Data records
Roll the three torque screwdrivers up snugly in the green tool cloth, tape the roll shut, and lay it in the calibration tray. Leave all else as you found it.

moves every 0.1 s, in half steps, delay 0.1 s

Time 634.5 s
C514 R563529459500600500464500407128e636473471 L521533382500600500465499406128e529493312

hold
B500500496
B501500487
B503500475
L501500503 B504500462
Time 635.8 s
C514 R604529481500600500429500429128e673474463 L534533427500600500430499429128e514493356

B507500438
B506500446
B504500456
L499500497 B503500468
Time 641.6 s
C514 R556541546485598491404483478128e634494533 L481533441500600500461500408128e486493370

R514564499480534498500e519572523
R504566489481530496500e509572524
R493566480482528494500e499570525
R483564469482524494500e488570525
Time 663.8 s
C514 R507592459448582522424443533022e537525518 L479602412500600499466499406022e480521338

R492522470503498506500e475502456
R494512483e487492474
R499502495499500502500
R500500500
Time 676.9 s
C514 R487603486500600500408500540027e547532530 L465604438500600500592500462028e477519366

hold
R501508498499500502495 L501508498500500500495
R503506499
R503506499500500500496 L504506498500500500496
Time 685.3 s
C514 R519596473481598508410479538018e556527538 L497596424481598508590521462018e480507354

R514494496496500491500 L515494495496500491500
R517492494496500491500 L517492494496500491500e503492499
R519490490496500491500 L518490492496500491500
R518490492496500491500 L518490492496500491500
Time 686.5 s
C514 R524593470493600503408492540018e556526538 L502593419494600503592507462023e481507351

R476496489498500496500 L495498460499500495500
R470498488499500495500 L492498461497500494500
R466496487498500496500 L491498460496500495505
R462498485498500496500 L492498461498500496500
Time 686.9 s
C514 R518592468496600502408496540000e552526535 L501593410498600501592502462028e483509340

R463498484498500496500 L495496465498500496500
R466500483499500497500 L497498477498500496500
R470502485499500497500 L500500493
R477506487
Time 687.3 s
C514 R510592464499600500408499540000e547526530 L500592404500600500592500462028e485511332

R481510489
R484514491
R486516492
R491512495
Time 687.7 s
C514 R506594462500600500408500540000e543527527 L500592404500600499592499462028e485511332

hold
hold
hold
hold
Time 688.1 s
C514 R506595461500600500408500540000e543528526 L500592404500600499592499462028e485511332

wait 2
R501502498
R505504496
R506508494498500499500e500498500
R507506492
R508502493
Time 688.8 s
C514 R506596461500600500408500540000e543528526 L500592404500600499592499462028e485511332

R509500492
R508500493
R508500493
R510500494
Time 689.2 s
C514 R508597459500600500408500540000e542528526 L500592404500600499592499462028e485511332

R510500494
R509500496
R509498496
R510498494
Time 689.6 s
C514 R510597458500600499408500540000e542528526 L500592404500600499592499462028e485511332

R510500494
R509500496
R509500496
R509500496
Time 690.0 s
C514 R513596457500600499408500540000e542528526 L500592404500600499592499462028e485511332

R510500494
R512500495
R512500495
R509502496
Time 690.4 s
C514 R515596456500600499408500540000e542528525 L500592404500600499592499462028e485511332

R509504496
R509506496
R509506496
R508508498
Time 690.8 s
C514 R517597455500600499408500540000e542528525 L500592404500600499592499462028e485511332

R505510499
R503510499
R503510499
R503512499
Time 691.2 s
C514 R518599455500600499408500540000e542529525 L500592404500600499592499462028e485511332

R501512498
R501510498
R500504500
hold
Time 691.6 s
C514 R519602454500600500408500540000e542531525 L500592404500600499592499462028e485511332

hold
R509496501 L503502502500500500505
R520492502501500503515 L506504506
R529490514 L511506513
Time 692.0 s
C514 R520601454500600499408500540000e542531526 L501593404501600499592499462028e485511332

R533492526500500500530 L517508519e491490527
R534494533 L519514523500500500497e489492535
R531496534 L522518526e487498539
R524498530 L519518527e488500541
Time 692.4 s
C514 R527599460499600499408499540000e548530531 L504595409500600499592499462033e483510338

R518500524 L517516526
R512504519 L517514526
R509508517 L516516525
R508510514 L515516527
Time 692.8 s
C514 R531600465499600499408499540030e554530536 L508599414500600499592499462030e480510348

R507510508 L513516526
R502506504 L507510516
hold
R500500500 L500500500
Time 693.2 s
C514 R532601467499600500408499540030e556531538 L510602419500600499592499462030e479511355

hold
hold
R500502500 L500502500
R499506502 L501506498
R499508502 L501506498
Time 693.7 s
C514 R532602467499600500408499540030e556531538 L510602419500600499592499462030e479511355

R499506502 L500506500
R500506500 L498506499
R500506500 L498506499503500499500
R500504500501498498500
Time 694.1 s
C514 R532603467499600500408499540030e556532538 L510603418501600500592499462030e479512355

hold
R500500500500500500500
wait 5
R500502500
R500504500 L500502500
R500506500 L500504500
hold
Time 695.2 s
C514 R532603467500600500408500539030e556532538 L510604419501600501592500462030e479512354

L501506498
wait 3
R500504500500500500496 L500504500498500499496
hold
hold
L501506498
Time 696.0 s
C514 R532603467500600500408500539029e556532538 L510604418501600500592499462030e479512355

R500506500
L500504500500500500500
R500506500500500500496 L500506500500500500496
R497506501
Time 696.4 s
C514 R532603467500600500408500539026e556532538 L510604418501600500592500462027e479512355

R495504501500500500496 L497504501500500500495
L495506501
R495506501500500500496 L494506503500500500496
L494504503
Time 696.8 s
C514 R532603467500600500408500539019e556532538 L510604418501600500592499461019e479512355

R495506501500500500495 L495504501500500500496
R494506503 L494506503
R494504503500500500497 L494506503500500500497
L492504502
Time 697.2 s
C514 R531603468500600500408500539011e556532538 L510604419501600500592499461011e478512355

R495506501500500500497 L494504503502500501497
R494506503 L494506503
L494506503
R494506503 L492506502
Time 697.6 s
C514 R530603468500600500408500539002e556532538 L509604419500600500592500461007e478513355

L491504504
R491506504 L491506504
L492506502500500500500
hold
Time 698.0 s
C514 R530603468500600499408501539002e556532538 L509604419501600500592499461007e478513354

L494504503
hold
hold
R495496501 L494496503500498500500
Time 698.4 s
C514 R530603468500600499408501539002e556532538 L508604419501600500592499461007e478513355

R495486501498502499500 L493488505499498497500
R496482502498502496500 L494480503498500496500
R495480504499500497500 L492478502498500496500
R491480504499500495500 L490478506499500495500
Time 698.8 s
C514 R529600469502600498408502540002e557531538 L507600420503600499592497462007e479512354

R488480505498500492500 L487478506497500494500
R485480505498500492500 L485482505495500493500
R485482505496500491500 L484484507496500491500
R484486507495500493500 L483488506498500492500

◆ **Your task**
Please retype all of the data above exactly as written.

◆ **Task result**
Roll the three torque screwdrivers up snugly in the green tool cloth, tape the roll shut, and lay it in the calibration tray. Leave all else as you found it.

moves every 0.1 s, in half steps, delay 0.1 s

Time 634.5 s
C514 R563529459500600500464500407128e636473471 L521533382500600500465499406128e529493312

hold
B500500496
B501500487
B503500475
L501500503 B504500462
Time 635.8 s
C514 R604529481500600500429500429128e673474463 L534533427500600500430499429128e514493356

B507500438
B506500446
B504500456
L499500497 B503500468
Time 641.6 s
C514 R556541546485598491404483478128e634494533 L481533441500600500461500408128e486493370

R514564499480534498500e519572523
R504566489481530496500e509572524
R493566480482528494500e499570525
R483564469482524494500e488570525
Time 663.8 s
C514 R507592459448582522424443533022e537525518 L479602412500600499466499406022e480521338

R492522470503498506500e475502456
R494512483e487492474
R499502495499500502500
R500500500
Time 676.9 s
C514 R487603486500600500408500540027e547532530 L465604438500600500592500462028e477519366

hold
R501508498499500502495 L501508498500500500495
R503506499
R503506499500500500496 L504506498500500500496
Time 685.3 s
C514 R519596473481598508410479538018e556527538 L497596424481598508590521462018e480507354

R514494496496500491500 L515494495496500491500
R517492494496500491500 L517492494496500491500e503492499
R519490490496500491500 L518490492496500491500
R518490492496500491500 L518490492496500491500
Time 686.5 s
C514 R524593470493600503408492540018e556526538 L502593419494600503592507462023e481507351

R476496489498500496500 L495498460499500495500
R470498488499500495500 L492498461497500494500
R466496487498500496500 L491498460496500495505
R462498485498500496500 L492498461498500496500
Time 686.9 s
C514 R518592468496600502408496540000e552526535 L501593410498600501592502462028e483509340

R463498484498500496500 L495496465498500496500
R466500483499500497500 L497498477498500496500
R470502485499500497500 L500500493
R477506487
Time 687.3 s
C514 R510592464499600500408499540000e547526530 L500592404500600500592500462028e485511332

R481510489
R484514491
R486516492
R491512495
Time 687.7 s
C514 R506594462500600500408500540000e543527527 L500592404500600499592499462028e485511332

hold
hold
hold
hold
Time 688.1 s
C514 R506595461500600500408500540000e543528526 L500592404500600499592499462028e485511332

wait 2
R501502498
R505504496
R506508494498500499500e500498500
R507506492
R508502493
Time 688.8 s
C514 R506596461500600500408500540000e543528526 L500592404500600499592499462028e485511332

R509500492
R508500493
R508500493
R510500494
Time 689.2 s
C514 R508597459500600500408500540000e542528526 L500592404500600499592499462028e485511332

R510500494
R509500496
R509498496
R510498494
Time 689.6 s
C514 R510597458500600499408500540000e542528526 L500592404500600499592499462028e485511332

R510500494
R509500496
R509500496
R509500496
Time 690.0 s
C514 R513596457500600499408500540000e542528526 L500592404500600499592499462028e485511332

R510500494
R512500495
R512500495
R509502496
Time 690.4 s
C514 R515596456500600499408500540000e542528525 L500592404500600499592499462028e485511332

R509504496
R509506496
R509506496
R508508498
Time 690.8 s
C514 R517597455500600499408500540000e542528525 L500592404500600499592499462028e485511332

R505510499
R503510499
R503510499
R503512499
Time 691.2 s
C514 R518599455500600499408500540000e542529525 L500592404500600499592499462028e485511332

R501512498
R501510498
R500504500
hold
Time 691.6 s
C514 R519602454500600500408500540000e542531525 L500592404500600499592499462028e485511332

hold
R509496501 L503502502500500500505
R520492502501500503515 L506504506
R529490514 L511506513
Time 692.0 s
C514 R520601454500600499408500540000e542531526 L501593404501600499592499462028e485511332

R533492526500500500530 L517508519e491490527
R534494533 L519514523500500500497e489492535
R531496534 L522518526e487498539
R524498530 L519518527e488500541
Time 692.4 s
C514 R527599460499600499408499540000e548530531 L504595409500600499592499462033e483510338

R518500524 L517516526
R512504519 L517514526
R509508517 L516516525
R508510514 L515516527
Time 692.8 s
C514 R531600465499600499408499540030e554530536 L508599414500600499592499462030e480510348

R507510508 L513516526
R502506504 L507510516
hold
R500500500 L500500500
Time 693.2 s
C514 R532601467499600500408499540030e556531538 L510602419500600499592499462030e479511355

hold
hold
R500502500 L500502500
R499506502 L501506498
R499508502 L501506498
Time 693.7 s
C514 R532602467499600500408499540030e556531538 L510602419500600499592499462030e479511355

R499506502 L500506500
R500506500 L498506499
R500506500 L498506499503500499500
R500504500501498498500
Time 694.1 s
C514 R532603467499600500408499540030e556532538 L510603418501600500592499462030e479512355

hold
R500500500500500500500
wait 5
R500502500
R500504500 L500502500
R500506500 L500504500
hold
Time 695.2 s
C514 R532603467500600500408500539030e556532538 L510604419501600501592500462030e479512354

L501506498
wait 3
R500504500500500500496 L500504500498500499496
hold
hold
L501506498
Time 696.0 s
C514 R532603467500600500408500539029e556532538 L510604418501600500592499462030e479512355

R500506500
L500504500500500500500
R500506500500500500496 L500506500500500500496
R497506501
Time 696.4 s
C514 R532603467500600500408500539026e556532538 L510604418501600500592500462027e479512355

R495504501500500500496 L497504501500500500495
L495506501
R495506501500500500496 L494506503500500500496
L494504503
Time 696.8 s
C514 R532603467500600500408500539019e556532538 L510604418501600500592499461019e479512355

R495506501500500500495 L495504501500500500496
R494506503 L494506503
R494504503500500500497 L494506503500500500497
L492504502
Time 697.2 s
C514 R531603468500600500408500539011e556532538 L510604419501600500592499461011e478512355

R495506501500500500497 L494504503502500501497
R494506503 L494506503
L494506503
R494506503 L492506502
Time 697.6 s
C514 R530603468500600500408500539002e556532538 L509604419500600500592500461007e478513355

L491504504
R491506504 L491506504
L492506502500500500500
hold
Time 698.0 s
C514 R530603468500600499408501539002e556532538 L509604419501600500592499461007e478513354

L494504503
hold
hold
R495496501 L494496503500498500500
Time 698.4 s
C514 R530603468500600499408501539002e556532538 L508604419501600500592499461007e478513355

R495486501498502499500 L493488505499498497500
R496482502498502496500 L494480503498500496500
R495480504499500497500 L492478502498500496500
R491480504499500495500 L490478506499500495500
Time 698.8 s
C514 R529600469502600498408502540002e557531538 L507600420503600499592497462007e479512354

R488480505498500492500 L487478506497500494500
R485480505498500492500 L485482505495500493500
R485482505496500491500 L484484507496500491500
R484486507495500493500 L483488506498500492500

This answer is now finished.